- Original language: French
- Written by: Matthieu Delaporte Alexandre de la Patellière
- Characters: Vincent Elisabeth Pierre Claude Anna
- Genre: Comedy

Premiere
- Date: 2010
- Place: Théâtre Édouard VII, Paris

= What's in a Name? (play) =

What's in a Name? (French: Le Prénom, literally "The Given Name") is a 2010 French comedy play by Matthieu Delaporte and Alexandre de la Patellière.

== Productions ==
The play premiered in 2010 at the Théâtre Édouard VII in Paris, France. The cast included Patrick Bruel as Vincent, Valérie Benguigui as Elisabeth, Jean-Michel Dupuis as Pierre, Guillaume de Tonquédec as Claude and Judith El Zein as Anna. The production was directed by Bernard Murat.

An English production was adapted and directed by Jeremy Sams at the Birmingham Repertory Theatre, produced by Adam Blanshay Productions in January 2017. starring Nigel Harman as Vincent, Sarah Hadland as Elizabeth (previously Elisabeth), Jamie Glover as Peter (previously Pierre), Olivia Poulet as Anna and Raymond Coulthard as Carl (previously Claude). The play's setting was changed from Paris to London. The play toured the UK in September 2019 starring Joe Thomas as Vincent, Laura Patch as Elizabeth, James Lance as Peter, Summer Strallen as Anna and Alex Gaumond as Carl.

== Critical reception ==
The Paris production received six Molière Award nominations, including Best Comedy, two Best Supporting Actor nominations for Jean-Michel Dupuis and Guillaume de Tonquédec, Best Supporting Actress for Valérie Benguigui, Best Playwright for Matthieu Delaporte and Alexandre de la Patellière and Best Director for Bernard Murat.
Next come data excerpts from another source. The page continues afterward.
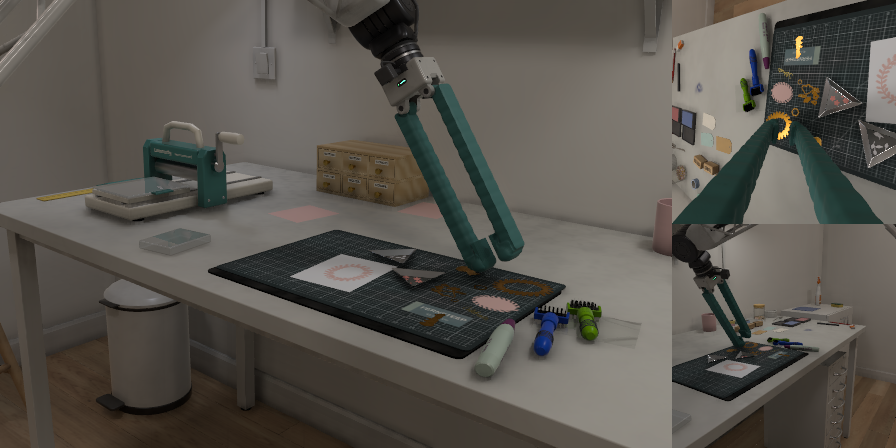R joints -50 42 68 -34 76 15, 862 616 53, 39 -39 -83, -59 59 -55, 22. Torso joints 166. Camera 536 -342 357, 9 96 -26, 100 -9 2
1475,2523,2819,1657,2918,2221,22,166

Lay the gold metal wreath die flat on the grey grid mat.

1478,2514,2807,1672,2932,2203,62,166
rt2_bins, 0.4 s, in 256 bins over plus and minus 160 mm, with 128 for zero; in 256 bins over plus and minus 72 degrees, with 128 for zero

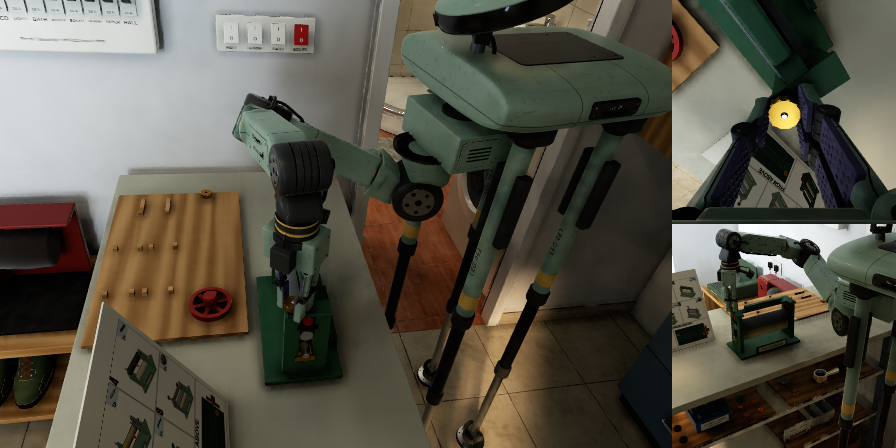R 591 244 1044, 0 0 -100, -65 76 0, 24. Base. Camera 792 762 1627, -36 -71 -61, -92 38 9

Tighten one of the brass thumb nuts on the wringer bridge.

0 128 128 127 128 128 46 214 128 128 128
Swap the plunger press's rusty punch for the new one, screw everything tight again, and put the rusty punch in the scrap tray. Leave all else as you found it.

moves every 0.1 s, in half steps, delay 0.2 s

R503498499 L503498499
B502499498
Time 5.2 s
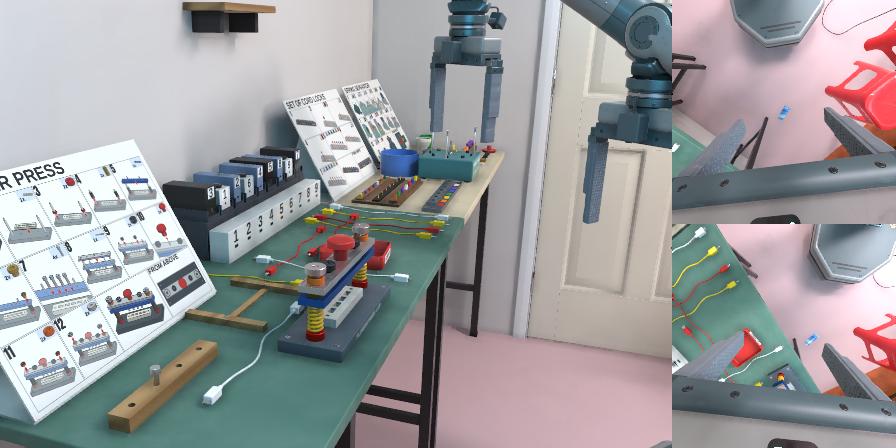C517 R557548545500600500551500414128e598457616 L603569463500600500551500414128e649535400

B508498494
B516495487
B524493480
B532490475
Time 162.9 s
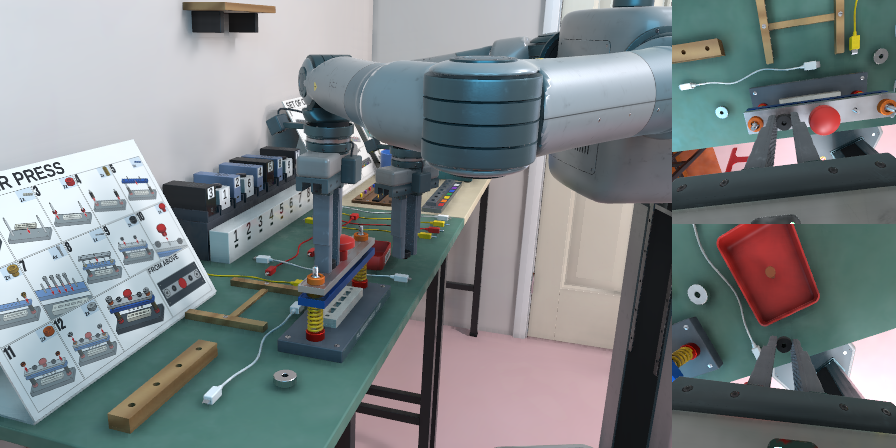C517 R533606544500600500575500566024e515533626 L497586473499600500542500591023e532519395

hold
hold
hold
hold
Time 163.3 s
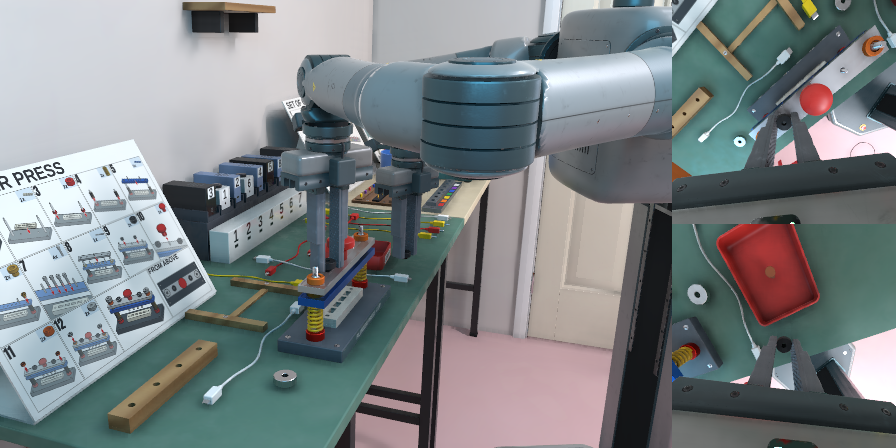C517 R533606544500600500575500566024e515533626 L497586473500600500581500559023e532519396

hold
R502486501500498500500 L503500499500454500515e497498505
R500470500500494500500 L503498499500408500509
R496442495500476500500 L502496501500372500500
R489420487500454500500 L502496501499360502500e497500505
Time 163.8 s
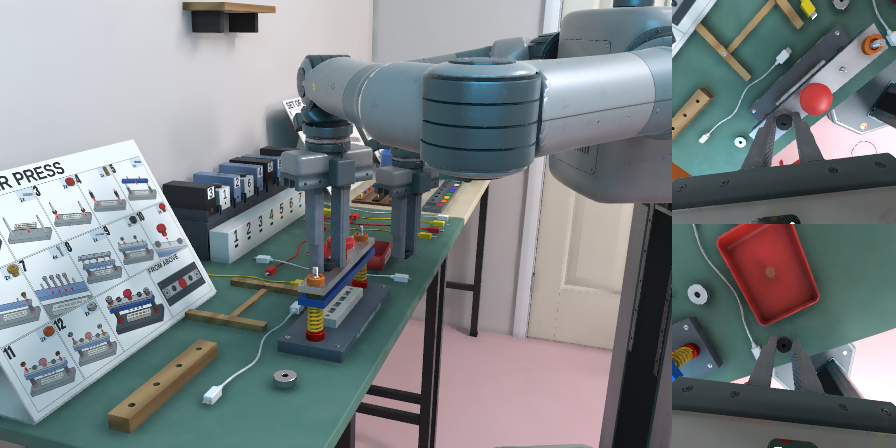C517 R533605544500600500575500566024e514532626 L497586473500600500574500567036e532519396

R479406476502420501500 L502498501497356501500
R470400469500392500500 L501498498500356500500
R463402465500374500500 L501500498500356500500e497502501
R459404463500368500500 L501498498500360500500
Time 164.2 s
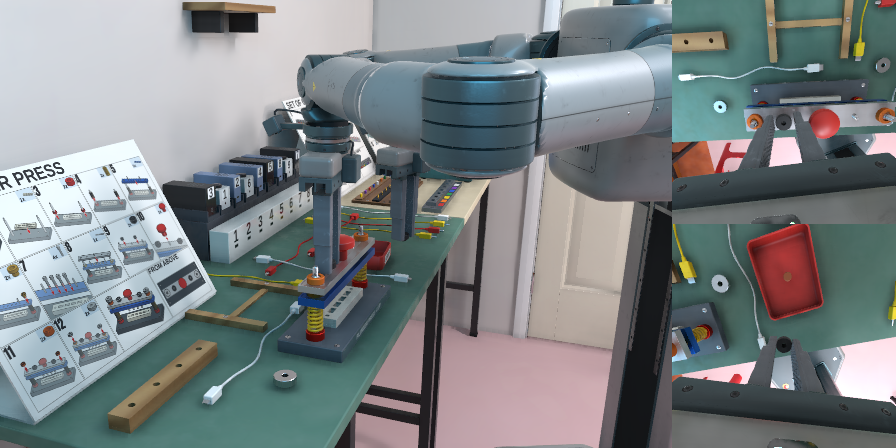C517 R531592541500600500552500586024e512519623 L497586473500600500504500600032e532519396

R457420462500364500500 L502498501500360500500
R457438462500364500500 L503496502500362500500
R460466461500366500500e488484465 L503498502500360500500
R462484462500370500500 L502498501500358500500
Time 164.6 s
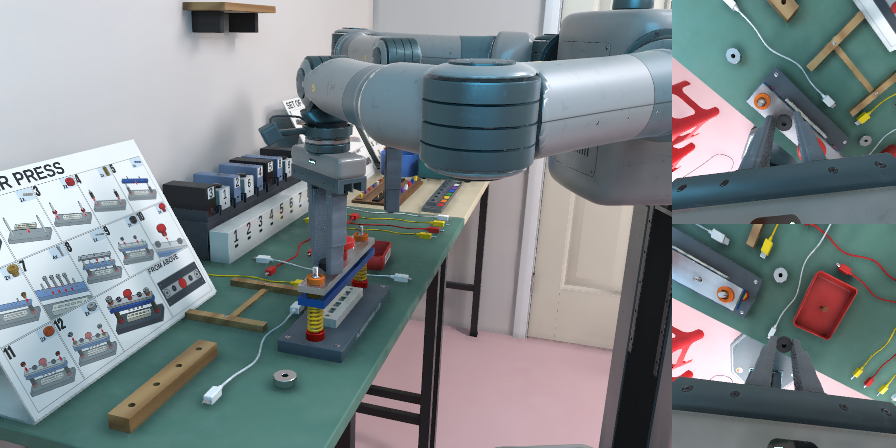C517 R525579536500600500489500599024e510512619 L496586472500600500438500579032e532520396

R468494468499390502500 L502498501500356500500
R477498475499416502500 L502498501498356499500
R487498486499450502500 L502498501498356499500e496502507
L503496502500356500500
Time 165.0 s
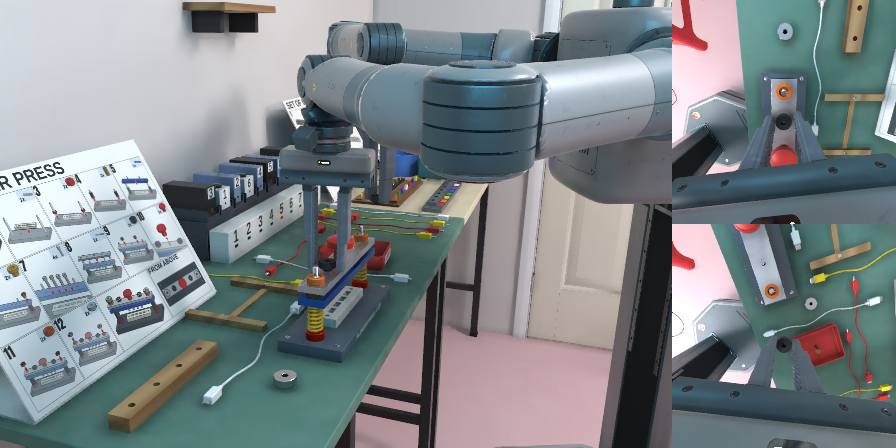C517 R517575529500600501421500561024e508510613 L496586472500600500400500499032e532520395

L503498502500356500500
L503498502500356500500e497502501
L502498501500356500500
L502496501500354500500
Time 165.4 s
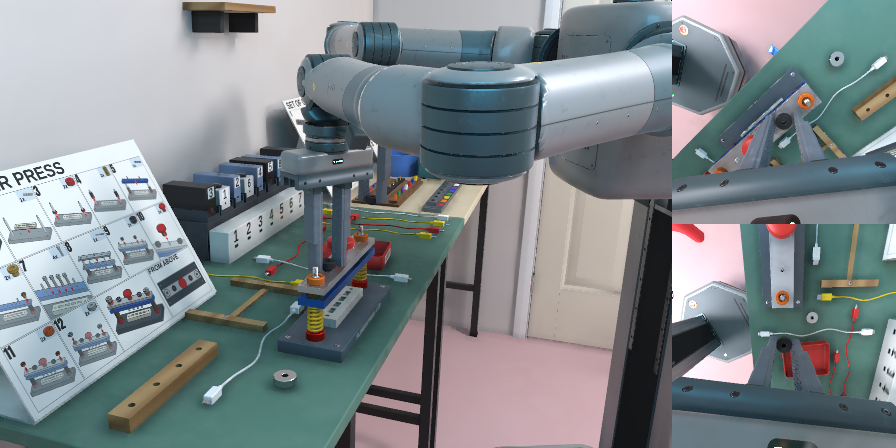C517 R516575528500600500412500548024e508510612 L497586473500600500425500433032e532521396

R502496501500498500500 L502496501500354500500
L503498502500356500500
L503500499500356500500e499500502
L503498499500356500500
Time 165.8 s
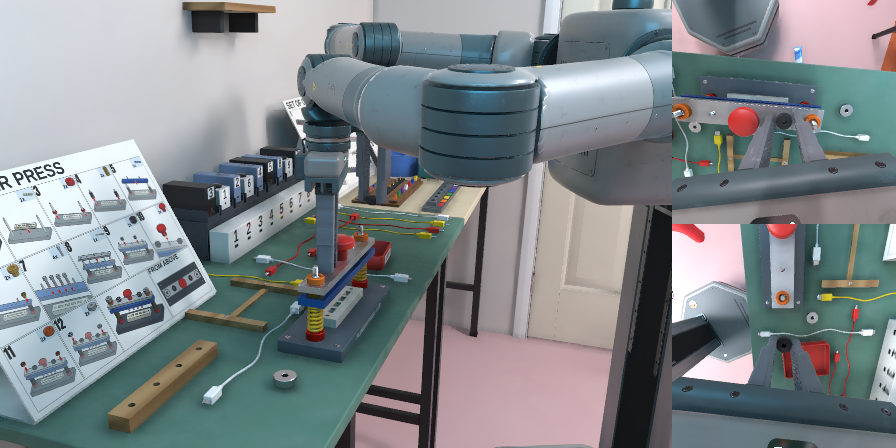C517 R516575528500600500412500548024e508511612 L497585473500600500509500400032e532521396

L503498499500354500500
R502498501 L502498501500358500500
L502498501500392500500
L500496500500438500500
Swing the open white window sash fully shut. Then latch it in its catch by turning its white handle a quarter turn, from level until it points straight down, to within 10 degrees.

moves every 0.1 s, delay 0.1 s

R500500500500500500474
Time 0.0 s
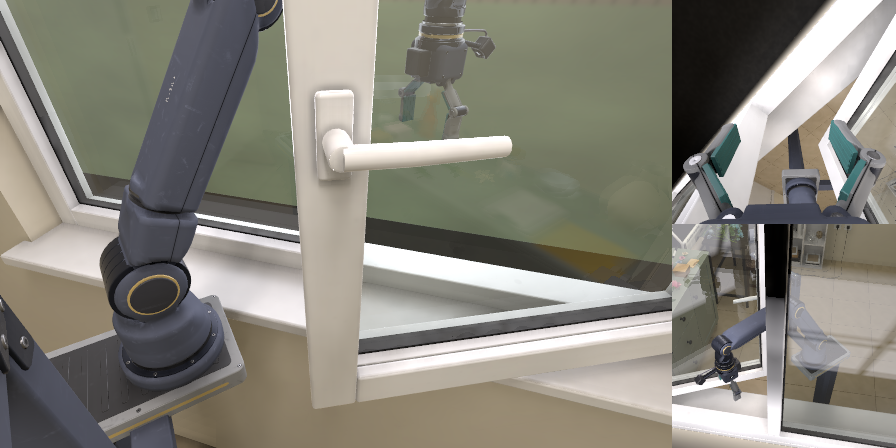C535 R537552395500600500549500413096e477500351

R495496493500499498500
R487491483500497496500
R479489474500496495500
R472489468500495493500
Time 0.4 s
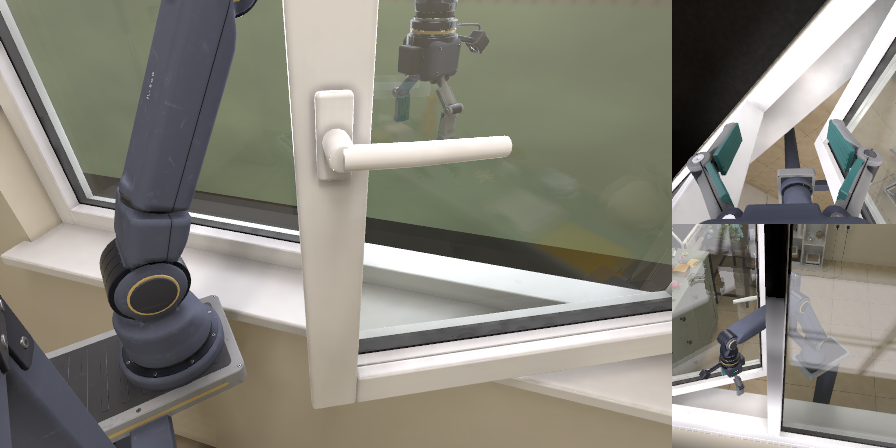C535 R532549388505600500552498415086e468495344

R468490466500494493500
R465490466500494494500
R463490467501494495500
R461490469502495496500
The Birmingham production received positive reviews, with five stars from WhatsOnStage, Behind The Arras and The Reviews Hub.

== Film adaptation ==
The play was adapted into a film in 2012, with screenplay and direction by the original authors Matthieu Delaporte and Alexandre de la Patellière.

The play was also adapted for German audiences in a 2018 film.